Glob results are limited by `ExecutionLimits::max_glob_results` to prevent patterns like `/**/*` from generating unbounded results.

## Default Filesystem Layout

When `RustBashBuilder::build()` creates a shell instance, it populates the VFS with a standard Unix-like directory structure so that AI agents and scripts encounter the layout they expect:

```
/
├── bin/          # Stub files for every registered command and builtin
│   ├── ls        # #!/bin/bash\n# built-in: ls
│   ├── grep
│   ├── cd        # Builtin stubs too
│   └── ...
├── usr/
│   └── bin/
├── tmp/
├── dev/
│   ├── null
│   ├── zero
│   ├── stdin
│   ├── stdout
│   └── stderr
└── home/
    └── user/     # Derived from $HOME if provided
```

**Command stubs**: Every registered command and shell builtin gets a stub file in `/bin/` containing `#!/bin/bash\n# built-in: <name>`. This makes `ls /bin` list available commands, `test -f /bin/grep` return true, and PATH-based resolution work for the `which` command.

**Non-clobbering**: `setup_default_filesystem()` only creates directories and files that don't already exist. User-seeded files from `.files()` and caller-provided VFS content are never overwritten.

## Design Decisions

**Why `&self` instead of `&mut self` on mutating methods?** Using `&self` allows a single `VirtualFs` instance to be shared by reference across the interpreter and command contexts without requiring exclusive borrow tracking at the call site. Implementations use interior mutability (`parking_lot::RwLock`) internally. The trade-off is that custom `VirtualFs` implementors must also use interior mutability.

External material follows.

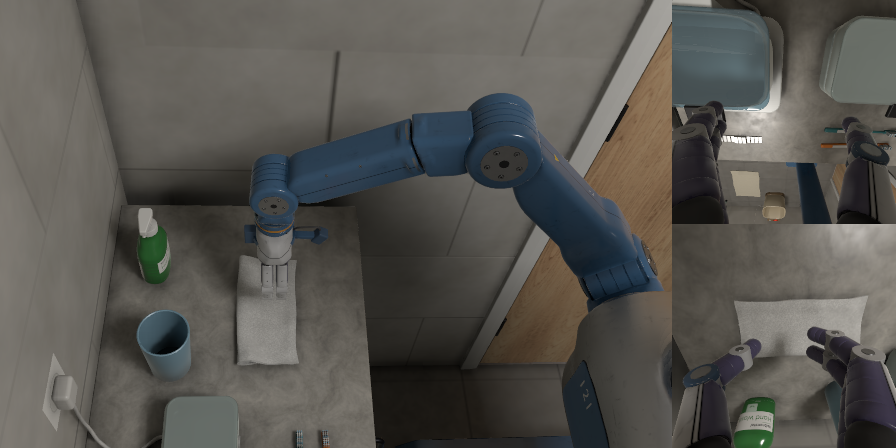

**Why a trait instead of an enum?** The trait enables user-defined backends. A consumer of rust-bash can implement `VirtualFs` for their own storage system (e.g., S3-backed, database-backed) without modifying our codebase.

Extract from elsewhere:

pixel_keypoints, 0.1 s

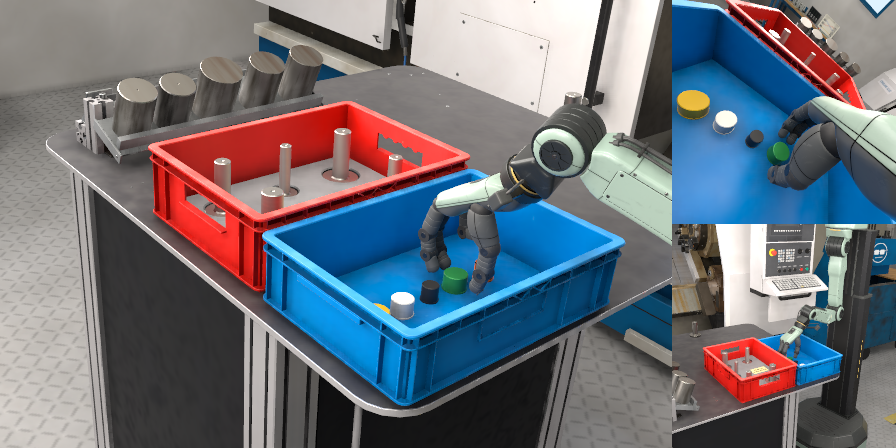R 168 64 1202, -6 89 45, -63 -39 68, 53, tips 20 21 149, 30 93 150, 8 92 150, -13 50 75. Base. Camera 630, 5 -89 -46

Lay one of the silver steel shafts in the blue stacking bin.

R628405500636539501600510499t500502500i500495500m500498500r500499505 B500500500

**Why `parking_lot::RwLock` instead of `std::sync::RwLock`?** Standard `RwLock` poisons on panic. If any command panics while holding the lock, all subsequent VFS operations fail with a poison error. `parking_lot::RwLock` doesn't poison — a panic releases the lock normally.

**Why `Vec<u8>` instead of `String` for file content?** Files can contain arbitrary bytes. Binary files, files with mixed encodings, and files with invalid UTF-8 must all be representable. Commands that operate on text (`grep`, `sort`, etc.) handle the UTF-8 conversion themselves.